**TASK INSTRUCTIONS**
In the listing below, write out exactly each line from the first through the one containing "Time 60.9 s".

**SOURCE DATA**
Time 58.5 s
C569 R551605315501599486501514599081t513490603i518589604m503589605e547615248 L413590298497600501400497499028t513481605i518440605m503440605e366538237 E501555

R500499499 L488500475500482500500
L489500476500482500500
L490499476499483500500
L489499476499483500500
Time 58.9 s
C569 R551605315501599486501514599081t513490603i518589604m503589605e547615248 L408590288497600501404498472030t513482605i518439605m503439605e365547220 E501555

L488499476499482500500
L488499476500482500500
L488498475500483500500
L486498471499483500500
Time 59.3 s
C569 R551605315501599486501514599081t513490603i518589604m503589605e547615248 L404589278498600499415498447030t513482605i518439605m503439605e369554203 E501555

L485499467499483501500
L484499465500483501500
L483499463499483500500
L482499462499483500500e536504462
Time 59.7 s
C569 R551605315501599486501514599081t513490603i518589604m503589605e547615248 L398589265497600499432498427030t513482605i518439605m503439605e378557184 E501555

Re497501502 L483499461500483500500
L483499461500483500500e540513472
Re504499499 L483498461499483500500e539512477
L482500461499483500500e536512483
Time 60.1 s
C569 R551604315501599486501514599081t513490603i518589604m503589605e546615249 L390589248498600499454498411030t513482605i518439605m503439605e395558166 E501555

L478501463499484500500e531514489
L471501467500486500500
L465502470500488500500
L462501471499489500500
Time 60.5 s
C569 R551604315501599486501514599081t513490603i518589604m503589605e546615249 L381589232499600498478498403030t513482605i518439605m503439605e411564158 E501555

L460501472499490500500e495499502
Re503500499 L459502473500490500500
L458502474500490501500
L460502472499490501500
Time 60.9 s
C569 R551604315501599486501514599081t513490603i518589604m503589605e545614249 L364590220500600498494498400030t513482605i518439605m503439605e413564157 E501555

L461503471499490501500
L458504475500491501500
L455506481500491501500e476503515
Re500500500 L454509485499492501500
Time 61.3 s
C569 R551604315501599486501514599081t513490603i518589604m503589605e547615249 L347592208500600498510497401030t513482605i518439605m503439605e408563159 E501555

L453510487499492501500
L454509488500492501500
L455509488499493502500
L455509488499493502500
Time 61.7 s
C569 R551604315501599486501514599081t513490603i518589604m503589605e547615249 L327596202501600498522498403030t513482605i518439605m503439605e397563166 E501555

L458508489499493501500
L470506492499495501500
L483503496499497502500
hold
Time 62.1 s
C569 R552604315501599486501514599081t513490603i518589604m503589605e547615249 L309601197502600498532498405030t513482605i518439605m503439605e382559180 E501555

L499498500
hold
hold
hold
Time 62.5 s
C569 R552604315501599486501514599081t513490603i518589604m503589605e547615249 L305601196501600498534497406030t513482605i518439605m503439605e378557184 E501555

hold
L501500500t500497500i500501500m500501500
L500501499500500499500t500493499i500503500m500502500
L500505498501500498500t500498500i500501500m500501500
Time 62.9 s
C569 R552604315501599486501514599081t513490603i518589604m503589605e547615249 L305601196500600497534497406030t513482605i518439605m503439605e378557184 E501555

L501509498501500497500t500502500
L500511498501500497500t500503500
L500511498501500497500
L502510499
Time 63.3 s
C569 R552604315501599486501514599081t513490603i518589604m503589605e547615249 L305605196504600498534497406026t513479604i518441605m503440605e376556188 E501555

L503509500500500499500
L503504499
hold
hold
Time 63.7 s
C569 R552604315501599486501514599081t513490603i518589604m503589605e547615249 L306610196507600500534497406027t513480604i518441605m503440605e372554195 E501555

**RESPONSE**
Time 58.5 s
C569 R551605315501599486501514599081t513490603i518589604m503589605e547615248 L413590298497600501400497499028t513481605i518440605m503440605e366538237 E501555

R500499499 L488500475500482500500
L489500476500482500500
L490499476499483500500
L489499476499483500500
Time 58.9 s
C569 R551605315501599486501514599081t513490603i518589604m503589605e547615248 L408590288497600501404498472030t513482605i518439605m503439605e365547220 E501555

L488499476499482500500
L488499476500482500500
L488498475500483500500
L486498471499483500500
Time 59.3 s
C569 R551605315501599486501514599081t513490603i518589604m503589605e547615248 L404589278498600499415498447030t513482605i518439605m503439605e369554203 E501555

L485499467499483501500
L484499465500483501500
L483499463499483500500
L482499462499483500500e536504462
Time 59.7 s
C569 R551605315501599486501514599081t513490603i518589604m503589605e547615248 L398589265497600499432498427030t513482605i518439605m503439605e378557184 E501555

Re497501502 L483499461500483500500
L483499461500483500500e540513472
Re504499499 L483498461499483500500e539512477
L482500461499483500500e536512483
Time 60.1 s
C569 R551604315501599486501514599081t513490603i518589604m503589605e546615249 L390589248498600499454498411030t513482605i518439605m503439605e395558166 E501555

L478501463499484500500e531514489
L471501467500486500500
L465502470500488500500
L462501471499489500500
Time 60.5 s
C569 R551604315501599486501514599081t513490603i518589604m503589605e546615249 L381589232499600498478498403030t513482605i518439605m503439605e411564158 E501555

L460501472499490500500e495499502
Re503500499 L459502473500490500500
L458502474500490501500
L460502472499490501500
Time 60.9 s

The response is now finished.